For 1-fold symmetric bi-univalent functions, Theorem 1 reduces to the following corollary:

Corollary 5

Let

$$ f \in\mathcal{Q}_{\Sigma}(\tau, \lambda, \gamma, \delta; \alpha) \quad \bigl( \lambda\geqq0,0 \leqq\gamma\leqq1,0< \alpha\leqq1, \tau \in\mathbb{C} \backslash\{0 \}, \delta\in\mathbb{N}_{0} \bigr) $$

be given by (1.1). Then,

$$ \vert a_{2} \vert \leqq \frac{2 \vert \tau \vert \alpha}{\sqrt{(\delta+1) \vert \tau\alpha(\delta +2)(1+2(\lambda+\gamma+5 \lambda\gamma))+(1-\alpha)(\delta +1)(1+\lambda+\gamma+5 \lambda\gamma)^{2} \vert }}, $$

and

$$ \vert a_{3} \vert \leqq \frac{2 \vert \tau \vert \alpha}{(\delta+1)(\delta+2)(1+2(\lambda+\gamma+5 \lambda\gamma))}+ \frac{4 \vert \tau \vert ^{2} \alpha^{2}}{(\delta+1)^{2}(1+\lambda+\gamma+5 \lambda\gamma)^{2}}. $$

Remark 8

In Corollary 5, if we choose

  1. 1.

    \(\delta=0\), then we obtain the results, which were given by Srivastava and Wanas [29, Corollary 2.1].

  2. 2.

    \(\delta=0\), \(\gamma=0\) and \(\tau=1\), then we obtain the results, which were proven by Frasin and Aouf [8, Theorem 2.2].

  3. 3.

    \(\delta=0\), \(\gamma=0\), \(\lambda=1\) and \(\tau=1\), then we obtain the results, which were obtained by Srivastava et al. [6, Theorem 1].

For 1-fold symmetric bi-univalent functions, Theorem 3 reduces to the following corollary:

Corollary 6

Let

$$ f \in\Theta_{\Sigma}(\tau, \lambda, \gamma, \delta; \beta) \quad \bigl(\lambda \geqq0, 0 \leqq\gamma\leqq1, 0 \leqq\beta< 1, \tau\in\mathbb{C} \backslash\{0\}, \delta\in\mathbb{N}_{0} \bigr) $$

be given by (1.1).

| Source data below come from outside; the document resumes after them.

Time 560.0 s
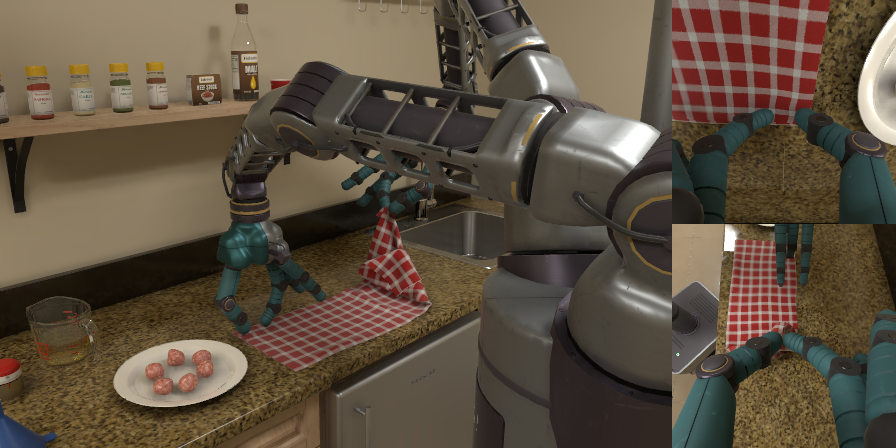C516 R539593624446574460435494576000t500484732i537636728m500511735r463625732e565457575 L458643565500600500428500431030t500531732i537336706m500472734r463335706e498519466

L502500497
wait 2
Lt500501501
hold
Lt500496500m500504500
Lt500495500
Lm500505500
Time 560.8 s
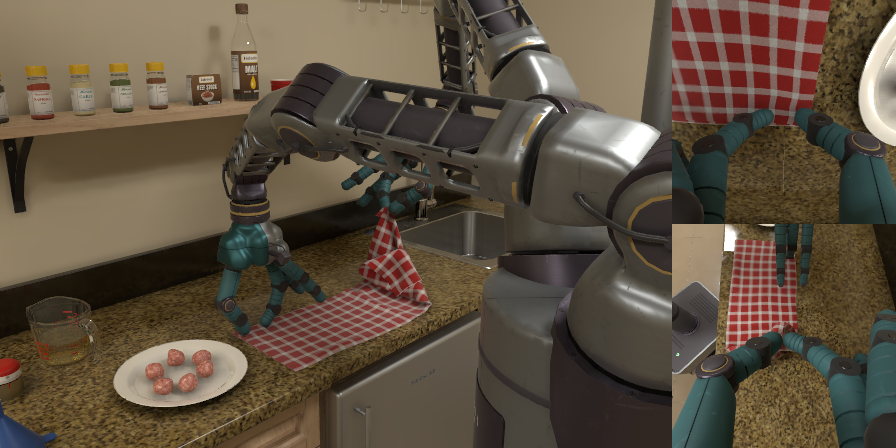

Then,

$$ \vert a_{2} \vert \leqq\min \biggl\{ \frac{2 \vert \tau \vert (1-\beta)}{(\delta+1)(1+\lambda+\gamma+5 \lambda \gamma)}, 2 \sqrt{ \frac{ \vert \tau \vert (1-\beta)}{(\delta+1)(\delta+2)(1+2(\lambda+\gamma+5 \lambda\gamma))}} \biggr\} , $$

and

$$ \vert a_{3} \vert \leqq \frac{4 \vert \tau \vert (1-\beta)}{(\delta+1)(\delta+2)(1+2(\lambda+\gamma +5 \lambda\gamma))}. $$

By taking \(\delta=0\) in Corollary 6, we have the following result.

Corollary 7

Let

$$ f \in\Theta_{\Sigma}(\tau, \lambda, \gamma; \beta)\quad \bigl(\lambda \geqq0, 0 \leqq\gamma\leqq1, 0 \leqq\beta< 1, \tau\in \mathbb{C} \backslash\{0\}\bigr) $$

be given by (1.1). Then,

$$ \vert a_{2} \vert \leqq\min \biggl\{ \frac{2 \vert \tau \vert (1-\beta)}{1+\lambda+\gamma+5 \lambda\gamma}, \sqrt{ \frac{2 \vert \tau \vert (1-\beta)}{1+2(\lambda+\gamma+5 \lambda\gamma)}} \biggr\} , $$

and

$$ \vert a_{3} \vert \leqq \frac{2 \vert \tau \vert (1-\beta)}{1+2(\lambda+\gamma+5 \lambda\gamma)}. $$

Remark 9

The bounds on \(\vert a_{2} \vert \) and \(\vert a_{3} \vert \) given in Corollary 7 are better than those given in [29, Corollary 3.1].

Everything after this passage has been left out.